Is there a way to return batch image in the __get_item__ method of the dataloader?

Hello. I found that the bottleneck of training procedure of my project to date is the data reading from disk. For a image with size 640480, I just need size of 320240 therefore I use the random_crop. However it will help if I can crop the sam image multi times and pack them up to a batch at the same time. As the get_item method should return tensor with shape CHW and them the dataloader pack up to NCHW, is there a way to pre pack up multi image in the get_item ? Thanks!

1 Like

you can set batch_size = 1 in Dataloader, and write your dataset. You may refer to

It’s something like:

   def __getitem__(self, index):

        path, target = self.imgs[index]
        img = self.loader(path)
        # ......
        for ii in range(batch_size):
             img_ = random_crop(img)
             imgs.append(img_)
        return torch.stack(imgs), target

thanks for you reply.
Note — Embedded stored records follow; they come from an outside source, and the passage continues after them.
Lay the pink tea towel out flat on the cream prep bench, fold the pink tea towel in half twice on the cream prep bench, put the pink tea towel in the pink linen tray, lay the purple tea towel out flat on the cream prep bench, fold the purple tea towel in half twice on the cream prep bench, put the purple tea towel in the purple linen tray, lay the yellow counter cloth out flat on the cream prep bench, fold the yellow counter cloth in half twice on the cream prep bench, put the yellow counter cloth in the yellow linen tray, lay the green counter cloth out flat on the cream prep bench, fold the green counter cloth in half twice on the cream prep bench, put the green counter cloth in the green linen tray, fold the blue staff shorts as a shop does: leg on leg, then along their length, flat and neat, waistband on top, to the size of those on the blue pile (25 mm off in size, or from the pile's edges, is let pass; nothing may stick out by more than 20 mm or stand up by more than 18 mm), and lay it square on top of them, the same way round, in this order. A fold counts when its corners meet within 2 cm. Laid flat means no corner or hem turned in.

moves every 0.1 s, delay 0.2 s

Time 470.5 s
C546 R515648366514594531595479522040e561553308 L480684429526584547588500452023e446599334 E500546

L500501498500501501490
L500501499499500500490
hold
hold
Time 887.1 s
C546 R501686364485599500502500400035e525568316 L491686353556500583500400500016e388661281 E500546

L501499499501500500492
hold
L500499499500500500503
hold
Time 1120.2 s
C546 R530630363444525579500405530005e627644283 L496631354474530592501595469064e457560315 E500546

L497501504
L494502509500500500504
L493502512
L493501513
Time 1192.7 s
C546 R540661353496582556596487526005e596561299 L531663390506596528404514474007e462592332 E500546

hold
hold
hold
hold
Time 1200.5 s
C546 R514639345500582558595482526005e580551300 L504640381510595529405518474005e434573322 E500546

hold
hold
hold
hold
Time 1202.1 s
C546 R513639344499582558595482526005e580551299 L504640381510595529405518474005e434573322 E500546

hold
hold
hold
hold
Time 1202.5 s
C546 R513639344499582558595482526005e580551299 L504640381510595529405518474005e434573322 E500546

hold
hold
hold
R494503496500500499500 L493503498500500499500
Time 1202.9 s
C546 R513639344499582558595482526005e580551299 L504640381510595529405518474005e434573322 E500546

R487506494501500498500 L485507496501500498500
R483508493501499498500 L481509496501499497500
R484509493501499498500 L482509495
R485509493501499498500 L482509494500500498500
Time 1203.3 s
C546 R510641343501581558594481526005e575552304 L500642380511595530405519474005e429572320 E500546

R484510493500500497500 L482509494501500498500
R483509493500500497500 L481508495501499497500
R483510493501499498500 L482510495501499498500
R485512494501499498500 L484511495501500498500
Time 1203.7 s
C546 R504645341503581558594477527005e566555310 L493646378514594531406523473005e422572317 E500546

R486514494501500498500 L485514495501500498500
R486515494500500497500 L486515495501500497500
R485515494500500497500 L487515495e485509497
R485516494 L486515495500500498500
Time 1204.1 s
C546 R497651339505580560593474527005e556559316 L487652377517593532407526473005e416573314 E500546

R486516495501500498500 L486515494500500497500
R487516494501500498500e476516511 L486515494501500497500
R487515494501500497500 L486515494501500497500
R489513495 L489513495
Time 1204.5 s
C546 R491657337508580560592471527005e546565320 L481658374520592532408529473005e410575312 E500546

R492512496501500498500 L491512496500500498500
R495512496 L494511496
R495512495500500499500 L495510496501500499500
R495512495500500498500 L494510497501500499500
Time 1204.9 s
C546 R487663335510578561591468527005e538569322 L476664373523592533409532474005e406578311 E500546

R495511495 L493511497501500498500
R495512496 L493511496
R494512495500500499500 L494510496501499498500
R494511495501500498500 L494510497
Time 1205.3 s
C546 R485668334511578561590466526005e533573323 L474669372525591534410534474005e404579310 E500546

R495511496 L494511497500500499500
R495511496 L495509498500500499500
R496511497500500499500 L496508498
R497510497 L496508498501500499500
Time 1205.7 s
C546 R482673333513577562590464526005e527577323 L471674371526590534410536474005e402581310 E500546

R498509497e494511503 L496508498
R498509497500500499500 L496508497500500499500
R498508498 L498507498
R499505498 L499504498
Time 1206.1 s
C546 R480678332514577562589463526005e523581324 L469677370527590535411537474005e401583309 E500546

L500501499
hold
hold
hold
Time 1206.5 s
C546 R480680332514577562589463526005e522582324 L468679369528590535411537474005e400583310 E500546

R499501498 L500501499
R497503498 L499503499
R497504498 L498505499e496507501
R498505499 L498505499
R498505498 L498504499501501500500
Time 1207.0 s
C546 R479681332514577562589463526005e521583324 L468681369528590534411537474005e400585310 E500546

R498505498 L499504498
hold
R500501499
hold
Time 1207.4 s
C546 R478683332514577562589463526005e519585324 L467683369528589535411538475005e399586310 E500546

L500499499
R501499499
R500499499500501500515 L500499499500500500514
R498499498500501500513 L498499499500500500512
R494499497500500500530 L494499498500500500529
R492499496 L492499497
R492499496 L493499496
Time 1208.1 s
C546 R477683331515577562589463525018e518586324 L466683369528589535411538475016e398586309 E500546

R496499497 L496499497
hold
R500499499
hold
However I need the batch size to be large than 1… And if I write torch.stack(imgs) in the getitem , the return data shape will be NCHW which should be CHW…

then you also need to write your collate_fn

something like

def my_collate(batch):
    imgs,targets = zip(*batch)
    return torch.cat(imgs),torch.cat(targets)

and use it in dataloader

dataloader = DataLoader(dataset,collate_fn=my_collate)
2 Likes

Thanks! I got your point.